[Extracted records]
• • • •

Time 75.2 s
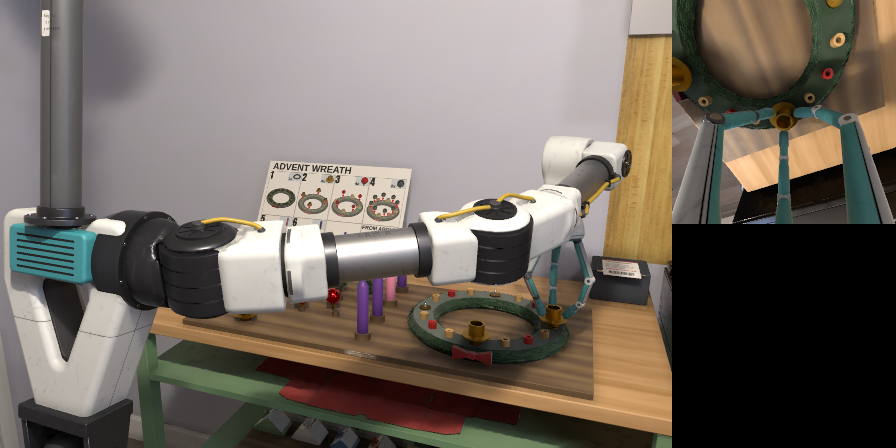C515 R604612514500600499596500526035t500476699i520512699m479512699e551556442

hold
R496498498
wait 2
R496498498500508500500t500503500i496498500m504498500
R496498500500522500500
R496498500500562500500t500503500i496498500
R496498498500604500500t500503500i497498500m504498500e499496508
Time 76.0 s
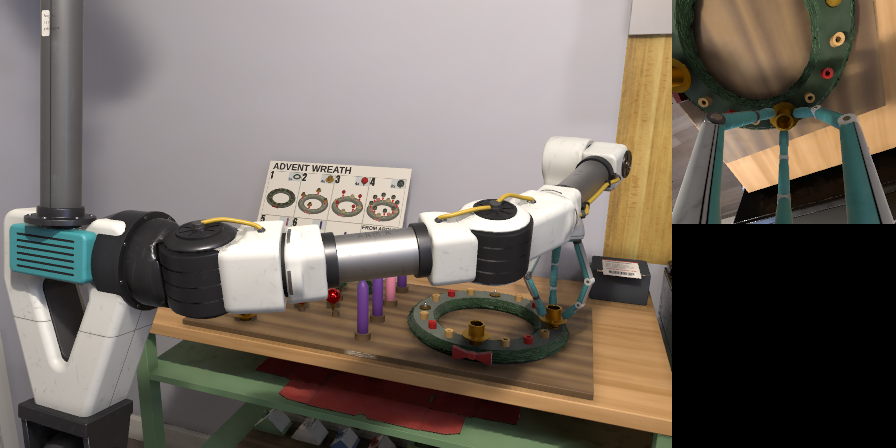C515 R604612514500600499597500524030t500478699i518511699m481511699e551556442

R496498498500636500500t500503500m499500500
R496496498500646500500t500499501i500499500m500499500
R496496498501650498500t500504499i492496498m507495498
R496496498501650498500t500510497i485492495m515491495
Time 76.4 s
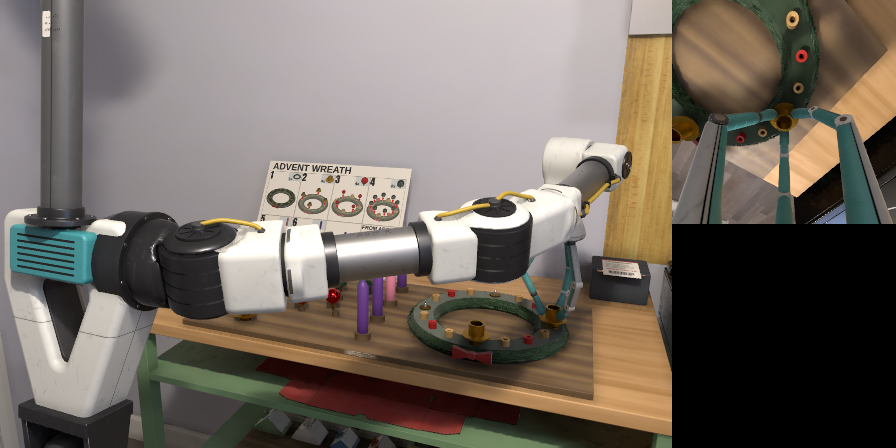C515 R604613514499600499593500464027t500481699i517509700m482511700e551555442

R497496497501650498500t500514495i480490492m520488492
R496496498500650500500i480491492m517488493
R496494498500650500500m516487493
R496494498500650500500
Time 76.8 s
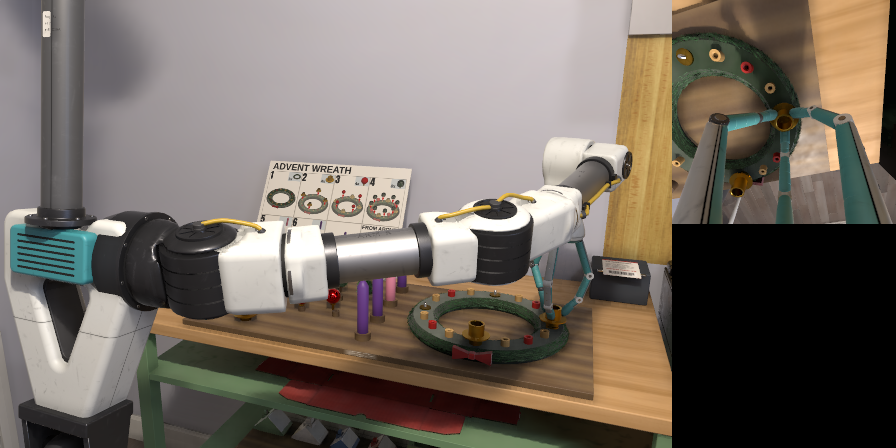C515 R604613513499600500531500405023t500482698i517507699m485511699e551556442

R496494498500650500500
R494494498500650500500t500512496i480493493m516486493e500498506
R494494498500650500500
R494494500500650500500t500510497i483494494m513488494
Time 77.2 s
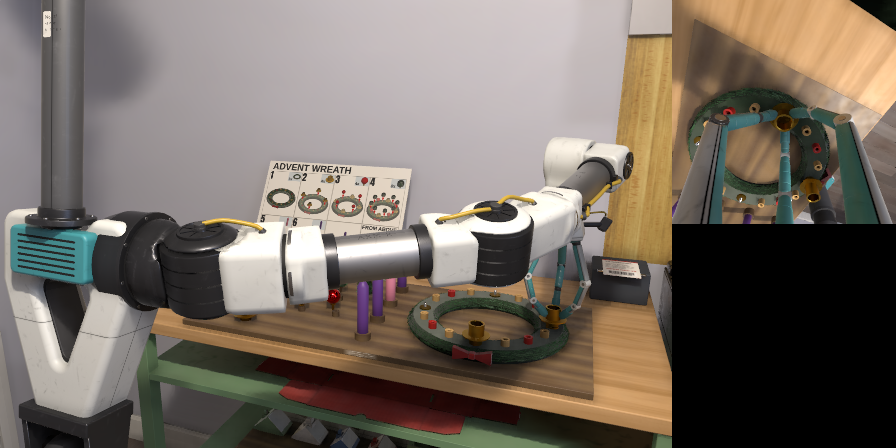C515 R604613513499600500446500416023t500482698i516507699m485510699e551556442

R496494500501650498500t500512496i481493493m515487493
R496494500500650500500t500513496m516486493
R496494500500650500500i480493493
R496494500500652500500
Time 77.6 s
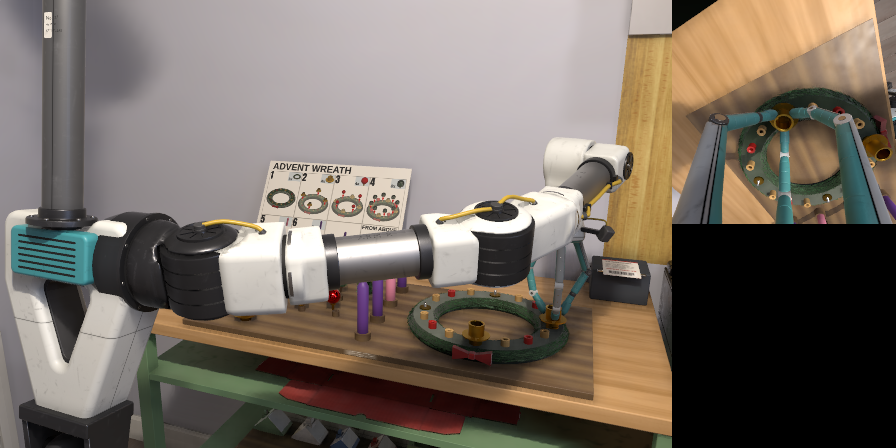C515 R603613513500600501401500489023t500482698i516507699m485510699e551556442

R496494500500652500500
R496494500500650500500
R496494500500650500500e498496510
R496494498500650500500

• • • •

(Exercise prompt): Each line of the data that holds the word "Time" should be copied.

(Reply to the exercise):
Time 75.2 s
Time 76.0 s
Time 76.4 s
Time 76.8 s
Time 77.2 s
Time 77.6 s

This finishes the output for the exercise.